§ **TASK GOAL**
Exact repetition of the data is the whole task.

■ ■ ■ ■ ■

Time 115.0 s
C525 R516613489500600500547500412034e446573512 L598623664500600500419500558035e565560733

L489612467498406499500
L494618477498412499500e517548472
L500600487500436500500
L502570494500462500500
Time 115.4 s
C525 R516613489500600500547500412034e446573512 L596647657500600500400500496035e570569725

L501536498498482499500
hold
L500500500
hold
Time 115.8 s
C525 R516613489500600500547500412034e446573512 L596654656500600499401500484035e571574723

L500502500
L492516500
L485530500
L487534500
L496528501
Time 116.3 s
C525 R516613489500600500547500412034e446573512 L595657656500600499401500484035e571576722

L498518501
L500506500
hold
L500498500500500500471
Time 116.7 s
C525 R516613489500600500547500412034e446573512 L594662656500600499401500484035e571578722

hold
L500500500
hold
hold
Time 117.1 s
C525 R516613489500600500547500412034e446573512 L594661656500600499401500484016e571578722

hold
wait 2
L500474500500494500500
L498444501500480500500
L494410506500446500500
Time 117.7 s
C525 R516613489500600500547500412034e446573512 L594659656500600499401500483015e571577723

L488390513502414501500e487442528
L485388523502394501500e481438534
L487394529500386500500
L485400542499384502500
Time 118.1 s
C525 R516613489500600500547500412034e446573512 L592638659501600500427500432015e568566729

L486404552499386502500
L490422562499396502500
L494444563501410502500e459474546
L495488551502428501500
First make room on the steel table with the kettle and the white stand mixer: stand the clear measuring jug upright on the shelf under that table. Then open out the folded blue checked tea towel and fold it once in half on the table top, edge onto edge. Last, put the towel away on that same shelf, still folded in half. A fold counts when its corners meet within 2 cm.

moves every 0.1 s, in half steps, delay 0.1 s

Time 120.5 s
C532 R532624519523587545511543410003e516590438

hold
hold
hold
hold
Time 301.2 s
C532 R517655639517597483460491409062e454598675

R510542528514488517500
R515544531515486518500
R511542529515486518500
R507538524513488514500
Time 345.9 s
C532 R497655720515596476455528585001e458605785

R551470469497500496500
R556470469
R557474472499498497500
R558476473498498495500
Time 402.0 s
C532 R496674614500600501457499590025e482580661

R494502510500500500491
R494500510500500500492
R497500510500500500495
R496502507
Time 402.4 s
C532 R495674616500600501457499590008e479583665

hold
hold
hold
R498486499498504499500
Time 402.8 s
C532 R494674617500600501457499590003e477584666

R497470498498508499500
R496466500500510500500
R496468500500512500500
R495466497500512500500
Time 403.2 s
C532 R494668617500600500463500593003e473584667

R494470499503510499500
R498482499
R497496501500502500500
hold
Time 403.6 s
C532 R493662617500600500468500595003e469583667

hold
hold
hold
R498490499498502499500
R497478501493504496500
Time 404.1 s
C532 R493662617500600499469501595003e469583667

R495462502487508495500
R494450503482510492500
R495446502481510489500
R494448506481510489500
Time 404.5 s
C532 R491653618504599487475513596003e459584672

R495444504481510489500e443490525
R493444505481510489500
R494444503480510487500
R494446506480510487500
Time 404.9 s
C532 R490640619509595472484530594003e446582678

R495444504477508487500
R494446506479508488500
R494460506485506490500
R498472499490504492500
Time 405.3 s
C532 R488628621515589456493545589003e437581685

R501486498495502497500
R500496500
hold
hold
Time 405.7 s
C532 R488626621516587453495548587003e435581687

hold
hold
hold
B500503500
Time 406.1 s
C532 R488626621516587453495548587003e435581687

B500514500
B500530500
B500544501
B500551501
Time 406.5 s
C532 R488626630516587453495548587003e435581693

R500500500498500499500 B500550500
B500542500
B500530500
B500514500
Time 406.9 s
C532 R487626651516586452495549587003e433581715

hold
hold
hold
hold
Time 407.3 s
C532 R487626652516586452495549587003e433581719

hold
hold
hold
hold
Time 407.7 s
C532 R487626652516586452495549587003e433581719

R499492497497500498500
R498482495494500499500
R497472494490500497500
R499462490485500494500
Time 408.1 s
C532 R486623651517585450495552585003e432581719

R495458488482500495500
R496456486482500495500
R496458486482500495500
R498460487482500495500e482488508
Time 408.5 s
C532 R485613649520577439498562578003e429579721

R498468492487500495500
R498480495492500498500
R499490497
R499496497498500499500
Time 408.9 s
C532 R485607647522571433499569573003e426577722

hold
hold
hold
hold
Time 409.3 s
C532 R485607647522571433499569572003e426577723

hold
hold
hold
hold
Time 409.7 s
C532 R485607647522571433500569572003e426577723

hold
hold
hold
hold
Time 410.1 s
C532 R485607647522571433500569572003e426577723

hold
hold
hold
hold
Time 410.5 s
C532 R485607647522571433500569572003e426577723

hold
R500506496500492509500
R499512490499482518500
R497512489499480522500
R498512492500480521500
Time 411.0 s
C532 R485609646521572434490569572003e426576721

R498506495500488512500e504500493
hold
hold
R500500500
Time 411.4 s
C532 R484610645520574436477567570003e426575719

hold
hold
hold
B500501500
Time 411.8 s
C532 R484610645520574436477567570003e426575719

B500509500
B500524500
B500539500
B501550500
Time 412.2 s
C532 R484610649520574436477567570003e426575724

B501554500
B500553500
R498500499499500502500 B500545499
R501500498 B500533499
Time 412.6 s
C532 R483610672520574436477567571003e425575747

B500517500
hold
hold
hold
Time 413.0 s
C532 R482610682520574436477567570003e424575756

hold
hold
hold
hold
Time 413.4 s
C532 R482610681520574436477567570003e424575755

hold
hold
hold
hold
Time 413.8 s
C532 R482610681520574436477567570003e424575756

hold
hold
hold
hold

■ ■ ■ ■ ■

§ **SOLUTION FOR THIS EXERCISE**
Time 115.0 s
C525 R516613489500600500547500412034e446573512 L598623664500600500419500558035e565560733

L489612467498406499500
L494618477498412499500e517548472
L500600487500436500500
L502570494500462500500
Time 115.4 s
C525 R516613489500600500547500412034e446573512 L596647657500600500400500496035e570569725

L501536498498482499500
hold
L500500500
hold
Time 115.8 s
C525 R516613489500600500547500412034e446573512 L596654656500600499401500484035e571574723

L500502500
L492516500
L485530500
L487534500
L496528501
Time 116.3 s
C525 R516613489500600500547500412034e446573512 L595657656500600499401500484035e571576722

L498518501
L500506500
hold
L500498500500500500471
Time 116.7 s
C525 R516613489500600500547500412034e446573512 L594662656500600499401500484035e571578722

hold
L500500500
hold
hold
Time 117.1 s
C525 R516613489500600500547500412034e446573512 L594661656500600499401500484016e571578722

hold
wait 2
L500474500500494500500
L498444501500480500500
L494410506500446500500
Time 117.7 s
C525 R516613489500600500547500412034e446573512 L594659656500600499401500483015e571577723

L488390513502414501500e487442528
L485388523502394501500e481438534
L487394529500386500500
L485400542499384502500
Time 118.1 s
C525 R516613489500600500547500412034e446573512 L592638659501600500427500432015e568566729

L486404552499386502500
L490422562499396502500
L494444563501410502500e459474546
L495488551502428501500
First make room on the steel table with the kettle and the white stand mixer: stand the clear measuring jug upright on the shelf under that table. Then open out the folded blue checked tea towel and fold it once in half on the table top, edge onto edge. Last, put the towel away on that same shelf, still folded in half. A fold counts when its corners meet within 2 cm.

moves every 0.1 s, in half steps, delay 0.1 s

Time 120.5 s
C532 R532624519523587545511543410003e516590438

hold
hold
hold
hold
Time 301.2 s
C532 R517655639517597483460491409062e454598675

R510542528514488517500
R515544531515486518500
R511542529515486518500
R507538524513488514500
Time 345.9 s
C532 R497655720515596476455528585001e458605785

R551470469497500496500
R556470469
R557474472499498497500
R558476473498498495500
Time 402.0 s
C532 R496674614500600501457499590025e482580661

R494502510500500500491
R494500510500500500492
R497500510500500500495
R496502507
Time 402.4 s
C532 R495674616500600501457499590008e479583665

hold
hold
hold
R498486499498504499500
Time 402.8 s
C532 R494674617500600501457499590003e477584666

R497470498498508499500
R496466500500510500500
R496468500500512500500
R495466497500512500500
Time 403.2 s
C532 R494668617500600500463500593003e473584667

R494470499503510499500
R498482499
R497496501500502500500
hold
Time 403.6 s
C532 R493662617500600500468500595003e469583667

hold
hold
hold
R498490499498502499500
R497478501493504496500
Time 404.1 s
C532 R493662617500600499469501595003e469583667

R495462502487508495500
R494450503482510492500
R495446502481510489500
R494448506481510489500
Time 404.5 s
C532 R491653618504599487475513596003e459584672

R495444504481510489500e443490525
R493444505481510489500
R494444503480510487500
R494446506480510487500
Time 404.9 s
C532 R490640619509595472484530594003e446582678

R495444504477508487500
R494446506479508488500
R494460506485506490500
R498472499490504492500
Time 405.3 s
C532 R488628621515589456493545589003e437581685

R501486498495502497500
R500496500
hold
hold
Time 405.7 s
C532 R488626621516587453495548587003e435581687

hold
hold
hold
B500503500
Time 406.1 s
C532 R488626621516587453495548587003e435581687

B500514500
B500530500
B500544501
B500551501
Time 406.5 s
C532 R488626630516587453495548587003e435581693

R500500500498500499500 B500550500
B500542500
B500530500
B500514500
Time 406.9 s
C532 R487626651516586452495549587003e433581715

hold
hold
hold
hold
Time 407.3 s
C532 R487626652516586452495549587003e433581719

hold
hold
hold
hold
Time 407.7 s
C532 R487626652516586452495549587003e433581719

R499492497497500498500
R498482495494500499500
R497472494490500497500
R499462490485500494500
Time 408.1 s
C532 R486623651517585450495552585003e432581719

R495458488482500495500
R496456486482500495500
R496458486482500495500
R498460487482500495500e482488508
Time 408.5 s
C532 R485613649520577439498562578003e429579721

R498468492487500495500
R498480495492500498500
R499490497
R499496497498500499500
Time 408.9 s
C532 R485607647522571433499569573003e426577722

hold
hold
hold
hold
Time 409.3 s
C532 R485607647522571433499569572003e426577723

hold
hold
hold
hold
Time 409.7 s
C532 R485607647522571433500569572003e426577723

hold
hold
hold
hold
Time 410.1 s
C532 R485607647522571433500569572003e426577723

hold
hold
hold
hold
Time 410.5 s
C532 R485607647522571433500569572003e426577723

hold
R500506496500492509500
R499512490499482518500
R497512489499480522500
R498512492500480521500
Time 411.0 s
C532 R485609646521572434490569572003e426576721

R498506495500488512500e504500493
hold
hold
R500500500
Time 411.4 s
C532 R484610645520574436477567570003e426575719

hold
hold
hold
B500501500
Time 411.8 s
C532 R484610645520574436477567570003e426575719

B500509500
B500524500
B500539500
B501550500
Time 412.2 s
C532 R484610649520574436477567570003e426575724

B501554500
B500553500
R498500499499500502500 B500545499
R501500498 B500533499
Time 412.6 s
C532 R483610672520574436477567571003e425575747

B500517500
hold
hold
hold
Time 413.0 s
C532 R482610682520574436477567570003e424575756

hold
hold
hold
hold
Time 413.4 s
C532 R482610681520574436477567570003e424575755

hold
hold
hold
hold
Time 413.8 s
C532 R482610681520574436477567570003e424575756

hold
hold
hold
hold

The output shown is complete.